If you have a debugger that can do a memory-access breakpoint (a bit more fancy than the usual execution breakpoint), then you can set a breakpoint in a particular stack location—such as the farthest limit of your stack space. That can be extremely useful, because it also shows you exactly what bit of code is running when it reaches that extent of stack usage. But it requires your debugger to support the memory-access breakpoint feature and it's often not found in the "low-end" debuggers.

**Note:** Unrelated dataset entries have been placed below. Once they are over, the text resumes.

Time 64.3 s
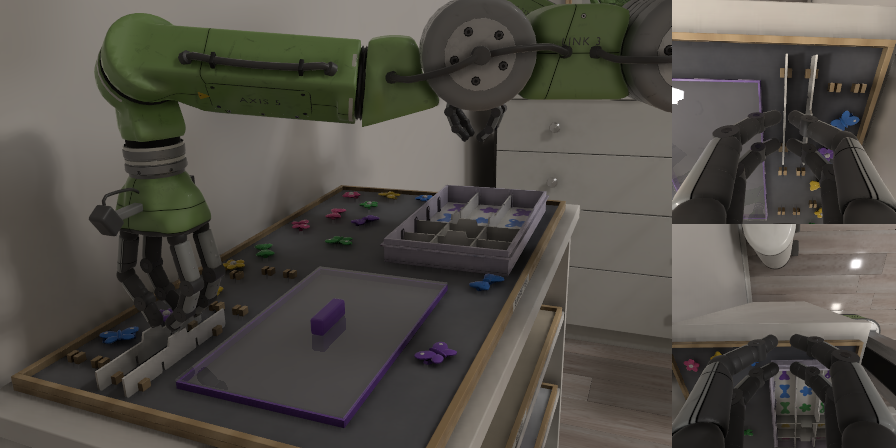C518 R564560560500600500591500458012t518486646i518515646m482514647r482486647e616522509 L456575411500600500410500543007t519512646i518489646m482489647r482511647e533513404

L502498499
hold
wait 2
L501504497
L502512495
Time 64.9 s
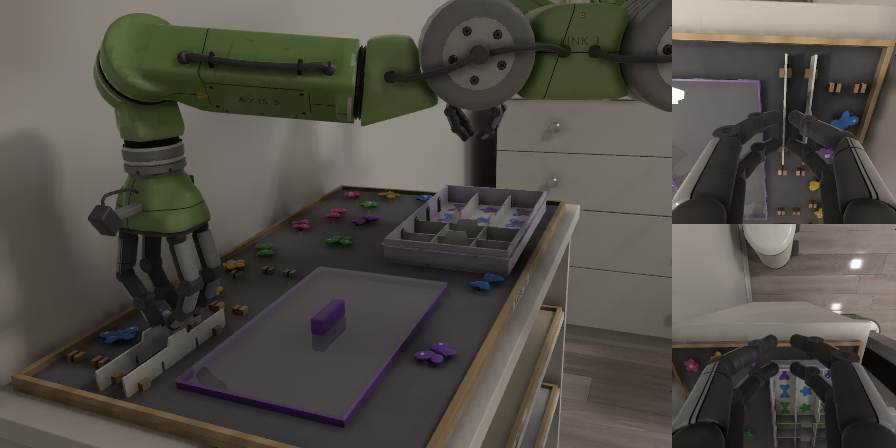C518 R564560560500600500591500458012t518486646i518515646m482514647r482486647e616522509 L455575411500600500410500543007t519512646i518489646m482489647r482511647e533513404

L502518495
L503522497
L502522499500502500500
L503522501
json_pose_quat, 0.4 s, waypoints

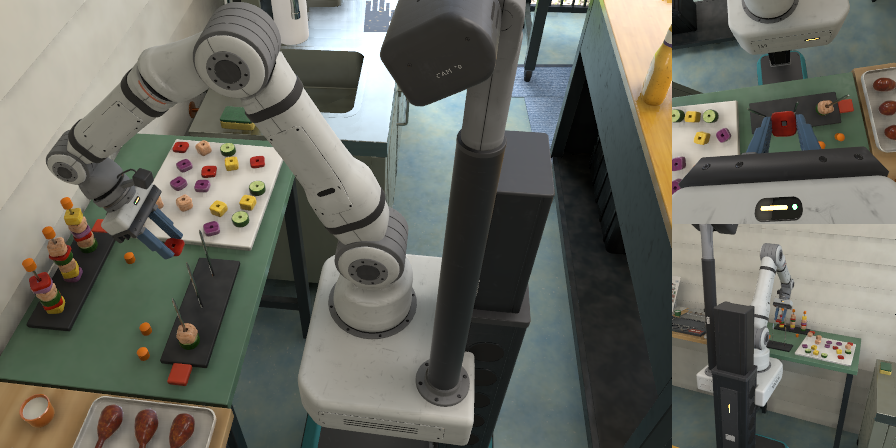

If you're also using heap, then it can be a bit more complicated because it may be impossible to predict where stack and heap will collide.

Craig McQueen
A: 

If you can edit the code for your heap, you could pad it with a couple of extra bytes (tricky on such low resources) on each block of memory. These bytes could contain a known pattern different from the stack. This might give you a clue if it collides with the stack by seeing it appear inside the stack or vice versa.

DoxaLogos
The pattern could be checked in the free function, but it will still be hard to find out when the error occured.Also note that sometimes extra stack space is reserved for local variables that might not be used (depends on compiler/code). In that case the patters could be left unaltered while the heap is still corrupted.
Ron
+1  A: 

Assuming you're using just one stack (so not an RTOS or anything) and that the stack is at the end of the memory, growing down, while the heap is starting after the BSS/DATA region, growing up. I've seen implementations of malloc that actually check the stackpointer and fail on a collision. You could try to do that.

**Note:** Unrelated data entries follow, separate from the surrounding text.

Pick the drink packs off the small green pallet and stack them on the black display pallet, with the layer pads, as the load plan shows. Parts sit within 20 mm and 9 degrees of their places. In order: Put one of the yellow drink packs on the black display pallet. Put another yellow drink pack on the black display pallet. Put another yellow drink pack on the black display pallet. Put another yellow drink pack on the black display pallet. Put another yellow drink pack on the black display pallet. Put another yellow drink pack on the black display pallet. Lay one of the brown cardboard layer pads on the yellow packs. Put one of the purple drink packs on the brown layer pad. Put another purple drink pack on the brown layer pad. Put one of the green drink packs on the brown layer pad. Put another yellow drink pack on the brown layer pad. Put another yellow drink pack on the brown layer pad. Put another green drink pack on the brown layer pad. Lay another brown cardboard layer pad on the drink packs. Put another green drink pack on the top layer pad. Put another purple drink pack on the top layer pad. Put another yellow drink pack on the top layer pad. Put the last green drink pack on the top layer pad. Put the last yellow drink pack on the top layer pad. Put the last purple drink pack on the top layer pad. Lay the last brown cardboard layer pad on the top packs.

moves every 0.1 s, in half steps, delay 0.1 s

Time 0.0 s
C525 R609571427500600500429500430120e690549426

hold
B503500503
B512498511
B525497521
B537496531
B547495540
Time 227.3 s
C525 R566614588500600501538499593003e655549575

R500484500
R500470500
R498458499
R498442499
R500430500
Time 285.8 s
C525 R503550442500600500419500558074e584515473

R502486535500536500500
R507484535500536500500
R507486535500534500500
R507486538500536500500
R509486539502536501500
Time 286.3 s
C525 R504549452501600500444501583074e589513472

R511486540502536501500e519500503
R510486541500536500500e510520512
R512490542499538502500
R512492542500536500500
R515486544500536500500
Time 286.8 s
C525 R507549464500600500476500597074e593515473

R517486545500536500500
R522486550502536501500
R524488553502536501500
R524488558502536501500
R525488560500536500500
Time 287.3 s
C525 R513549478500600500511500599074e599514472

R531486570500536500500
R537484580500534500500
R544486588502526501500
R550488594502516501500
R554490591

If you're not able to adapt the malloc code, you could choose to put your stack at the start of the memory (using the linker file). In general it's always a good idea to know/define the maximum size of the stack. If you put it at the start, you'll get an error on reading beyond the beginning of the RAM. The Heap will be at the end and can probably not grow beyond the end if it's a decent implemantation (will return NULL instead). Good thing is you know have 2 separate error cases for 2 separate issues.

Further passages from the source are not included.